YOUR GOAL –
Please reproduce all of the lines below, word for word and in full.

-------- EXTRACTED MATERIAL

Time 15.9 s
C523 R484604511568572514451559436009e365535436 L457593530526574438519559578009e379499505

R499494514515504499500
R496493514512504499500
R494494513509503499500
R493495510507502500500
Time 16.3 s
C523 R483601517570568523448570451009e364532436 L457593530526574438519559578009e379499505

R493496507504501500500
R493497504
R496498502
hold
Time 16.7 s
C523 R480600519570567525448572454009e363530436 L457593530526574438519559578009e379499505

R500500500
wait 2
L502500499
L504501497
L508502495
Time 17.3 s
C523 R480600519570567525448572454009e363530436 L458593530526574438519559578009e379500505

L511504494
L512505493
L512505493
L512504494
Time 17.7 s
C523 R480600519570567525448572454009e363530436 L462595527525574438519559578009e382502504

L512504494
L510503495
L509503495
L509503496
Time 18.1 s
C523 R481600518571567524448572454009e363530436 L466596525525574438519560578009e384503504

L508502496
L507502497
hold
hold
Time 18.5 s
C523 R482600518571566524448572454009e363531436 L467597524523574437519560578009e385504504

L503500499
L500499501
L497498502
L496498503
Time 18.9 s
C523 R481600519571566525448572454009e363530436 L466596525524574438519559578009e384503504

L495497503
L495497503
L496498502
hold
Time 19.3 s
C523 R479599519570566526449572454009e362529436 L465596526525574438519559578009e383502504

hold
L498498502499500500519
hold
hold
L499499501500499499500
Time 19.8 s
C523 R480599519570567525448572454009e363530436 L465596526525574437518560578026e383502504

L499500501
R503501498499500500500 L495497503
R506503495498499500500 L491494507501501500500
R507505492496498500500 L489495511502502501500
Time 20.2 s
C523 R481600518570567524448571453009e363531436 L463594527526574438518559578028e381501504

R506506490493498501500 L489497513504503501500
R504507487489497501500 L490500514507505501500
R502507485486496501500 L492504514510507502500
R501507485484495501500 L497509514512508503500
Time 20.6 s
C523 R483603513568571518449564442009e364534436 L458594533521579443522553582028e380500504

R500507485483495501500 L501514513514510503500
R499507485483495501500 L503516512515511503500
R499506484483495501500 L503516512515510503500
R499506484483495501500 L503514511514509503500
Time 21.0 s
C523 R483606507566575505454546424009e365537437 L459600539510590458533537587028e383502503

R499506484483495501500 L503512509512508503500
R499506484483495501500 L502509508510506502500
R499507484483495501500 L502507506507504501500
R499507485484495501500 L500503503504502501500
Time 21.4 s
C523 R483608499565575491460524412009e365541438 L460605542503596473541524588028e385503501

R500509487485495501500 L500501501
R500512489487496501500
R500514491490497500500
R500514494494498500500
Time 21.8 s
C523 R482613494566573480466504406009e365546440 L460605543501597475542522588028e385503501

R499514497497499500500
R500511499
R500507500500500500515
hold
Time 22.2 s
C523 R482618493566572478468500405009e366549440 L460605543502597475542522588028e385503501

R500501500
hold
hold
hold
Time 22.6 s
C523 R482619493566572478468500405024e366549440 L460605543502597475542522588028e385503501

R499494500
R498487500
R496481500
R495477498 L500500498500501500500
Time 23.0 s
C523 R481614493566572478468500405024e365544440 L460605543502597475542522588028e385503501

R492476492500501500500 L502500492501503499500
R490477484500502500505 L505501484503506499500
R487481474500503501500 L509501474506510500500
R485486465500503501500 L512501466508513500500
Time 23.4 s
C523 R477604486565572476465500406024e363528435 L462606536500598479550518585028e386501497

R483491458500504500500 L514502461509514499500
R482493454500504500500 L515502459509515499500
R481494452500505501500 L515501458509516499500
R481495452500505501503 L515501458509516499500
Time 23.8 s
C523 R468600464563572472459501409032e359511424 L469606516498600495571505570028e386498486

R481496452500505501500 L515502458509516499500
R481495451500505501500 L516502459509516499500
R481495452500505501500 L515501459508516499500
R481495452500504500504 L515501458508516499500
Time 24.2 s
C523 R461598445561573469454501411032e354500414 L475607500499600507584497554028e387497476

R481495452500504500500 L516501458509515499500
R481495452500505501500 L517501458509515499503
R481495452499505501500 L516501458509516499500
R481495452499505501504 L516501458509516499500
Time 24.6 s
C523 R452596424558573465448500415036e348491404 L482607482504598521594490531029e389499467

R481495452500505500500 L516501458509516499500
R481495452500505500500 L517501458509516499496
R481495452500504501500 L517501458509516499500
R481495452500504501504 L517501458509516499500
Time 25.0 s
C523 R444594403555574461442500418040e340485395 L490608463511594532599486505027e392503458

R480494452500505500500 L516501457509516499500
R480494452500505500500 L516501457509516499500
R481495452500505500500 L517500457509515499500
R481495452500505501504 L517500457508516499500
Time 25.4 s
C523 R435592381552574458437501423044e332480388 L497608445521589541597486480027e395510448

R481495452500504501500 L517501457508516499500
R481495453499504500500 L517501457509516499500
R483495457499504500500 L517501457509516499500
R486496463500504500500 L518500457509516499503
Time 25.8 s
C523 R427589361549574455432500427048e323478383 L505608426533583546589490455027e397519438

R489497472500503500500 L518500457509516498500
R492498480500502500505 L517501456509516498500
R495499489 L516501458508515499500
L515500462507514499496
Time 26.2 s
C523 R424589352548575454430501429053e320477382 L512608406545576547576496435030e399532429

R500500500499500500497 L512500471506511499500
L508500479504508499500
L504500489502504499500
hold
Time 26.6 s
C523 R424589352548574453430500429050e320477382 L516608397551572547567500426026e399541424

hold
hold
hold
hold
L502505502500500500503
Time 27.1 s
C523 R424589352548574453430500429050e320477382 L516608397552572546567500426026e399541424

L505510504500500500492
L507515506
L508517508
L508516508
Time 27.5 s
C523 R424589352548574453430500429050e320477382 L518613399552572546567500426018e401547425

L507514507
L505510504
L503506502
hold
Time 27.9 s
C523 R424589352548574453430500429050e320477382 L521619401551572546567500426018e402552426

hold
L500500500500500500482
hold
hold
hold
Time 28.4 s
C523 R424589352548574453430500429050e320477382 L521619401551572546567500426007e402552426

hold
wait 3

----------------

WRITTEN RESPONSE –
Time 15.9 s
C523 R484604511568572514451559436009e365535436 L457593530526574438519559578009e379499505

R499494514515504499500
R496493514512504499500
R494494513509503499500
R493495510507502500500
Time 16.3 s
C523 R483601517570568523448570451009e364532436 L457593530526574438519559578009e379499505

R493496507504501500500
R493497504
R496498502
hold
Time 16.7 s
C523 R480600519570567525448572454009e363530436 L457593530526574438519559578009e379499505

R500500500
wait 2
L502500499
L504501497
L508502495
Time 17.3 s
C523 R480600519570567525448572454009e363530436 L458593530526574438519559578009e379500505

L511504494
L512505493
L512505493
L512504494
Time 17.7 s
C523 R480600519570567525448572454009e363530436 L462595527525574438519559578009e382502504

L512504494
L510503495
L509503495
L509503496
Time 18.1 s
C523 R481600518571567524448572454009e363530436 L466596525525574438519560578009e384503504

L508502496
L507502497
hold
hold
Time 18.5 s
C523 R482600518571566524448572454009e363531436 L467597524523574437519560578009e385504504

L503500499
L500499501
L497498502
L496498503
Time 18.9 s
C523 R481600519571566525448572454009e363530436 L466596525524574438519559578009e384503504

L495497503
L495497503
L496498502
hold
Time 19.3 s
C523 R479599519570566526449572454009e362529436 L465596526525574438519559578009e383502504

hold
L498498502499500500519
hold
hold
L499499501500499499500
Time 19.8 s
C523 R480599519570567525448572454009e363530436 L465596526525574437518560578026e383502504

L499500501
R503501498499500500500 L495497503
R506503495498499500500 L491494507501501500500
R507505492496498500500 L489495511502502501500
Time 20.2 s
C523 R481600518570567524448571453009e363531436 L463594527526574438518559578028e381501504

R506506490493498501500 L489497513504503501500
R504507487489497501500 L490500514507505501500
R502507485486496501500 L492504514510507502500
R501507485484495501500 L497509514512508503500
Time 20.6 s
C523 R483603513568571518449564442009e364534436 L458594533521579443522553582028e380500504

R500507485483495501500 L501514513514510503500
R499507485483495501500 L503516512515511503500
R499506484483495501500 L503516512515510503500
R499506484483495501500 L503514511514509503500
Time 21.0 s
C523 R483606507566575505454546424009e365537437 L459600539510590458533537587028e383502503

R499506484483495501500 L503512509512508503500
R499506484483495501500 L502509508510506502500
R499507484483495501500 L502507506507504501500
R499507485484495501500 L500503503504502501500
Time 21.4 s
C523 R483608499565575491460524412009e365541438 L460605542503596473541524588028e385503501

R500509487485495501500 L500501501
R500512489487496501500
R500514491490497500500
R500514494494498500500
Time 21.8 s
C523 R482613494566573480466504406009e365546440 L460605543501597475542522588028e385503501

R499514497497499500500
R500511499
R500507500500500500515
hold
Time 22.2 s
C523 R482618493566572478468500405009e366549440 L460605543502597475542522588028e385503501

R500501500
hold
hold
hold
Time 22.6 s
C523 R482619493566572478468500405024e366549440 L460605543502597475542522588028e385503501

R499494500
R498487500
R496481500
R495477498 L500500498500501500500
Time 23.0 s
C523 R481614493566572478468500405024e365544440 L460605543502597475542522588028e385503501

R492476492500501500500 L502500492501503499500
R490477484500502500505 L505501484503506499500
R487481474500503501500 L509501474506510500500
R485486465500503501500 L512501466508513500500
Time 23.4 s
C523 R477604486565572476465500406024e363528435 L462606536500598479550518585028e386501497

R483491458500504500500 L514502461509514499500
R482493454500504500500 L515502459509515499500
R481494452500505501500 L515501458509516499500
R481495452500505501503 L515501458509516499500
Time 23.8 s
C523 R468600464563572472459501409032e359511424 L469606516498600495571505570028e386498486

R481496452500505501500 L515502458509516499500
R481495451500505501500 L516502459509516499500
R481495452500505501500 L515501459508516499500
R481495452500504500504 L515501458508516499500
Time 24.2 s
C523 R461598445561573469454501411032e354500414 L475607500499600507584497554028e387497476

R481495452500504500500 L516501458509515499500
R481495452500505501500 L517501458509515499503
R481495452499505501500 L516501458509516499500
R481495452499505501504 L516501458509516499500
Time 24.6 s
C523 R452596424558573465448500415036e348491404 L482607482504598521594490531029e389499467

R481495452500505500500 L516501458509516499500
R481495452500505500500 L517501458509516499496
R481495452500504501500 L517501458509516499500
R481495452500504501504 L517501458509516499500
Time 25.0 s
C523 R444594403555574461442500418040e340485395 L490608463511594532599486505027e392503458

R480494452500505500500 L516501457509516499500
R480494452500505500500 L516501457509516499500
R481495452500505500500 L517500457509515499500
R481495452500505501504 L517500457508516499500
Time 25.4 s
C523 R435592381552574458437501423044e332480388 L497608445521589541597486480027e395510448

R481495452500504501500 L517501457508516499500
R481495453499504500500 L517501457509516499500
R483495457499504500500 L517501457509516499500
R486496463500504500500 L518500457509516499503
Time 25.8 s
C523 R427589361549574455432500427048e323478383 L505608426533583546589490455027e397519438

R489497472500503500500 L518500457509516498500
R492498480500502500505 L517501456509516498500
R495499489 L516501458508515499500
L515500462507514499496
Time 26.2 s
C523 R424589352548575454430501429053e320477382 L512608406545576547576496435030e399532429

R500500500499500500497 L512500471506511499500
L508500479504508499500
L504500489502504499500
hold
Time 26.6 s
C523 R424589352548574453430500429050e320477382 L516608397551572547567500426026e399541424

hold
hold
hold
hold
L502505502500500500503
Time 27.1 s
C523 R424589352548574453430500429050e320477382 L516608397552572546567500426026e399541424

L505510504500500500492
L507515506
L508517508
L508516508
Time 27.5 s
C523 R424589352548574453430500429050e320477382 L518613399552572546567500426018e401547425

L507514507
L505510504
L503506502
hold
Time 27.9 s
C523 R424589352548574453430500429050e320477382 L521619401551572546567500426018e402552426

hold
L500500500500500500482
hold
hold
hold
Time 28.4 s
C523 R424589352548574453430500429050e320477382 L521619401551572546567500426007e402552426

hold
wait 3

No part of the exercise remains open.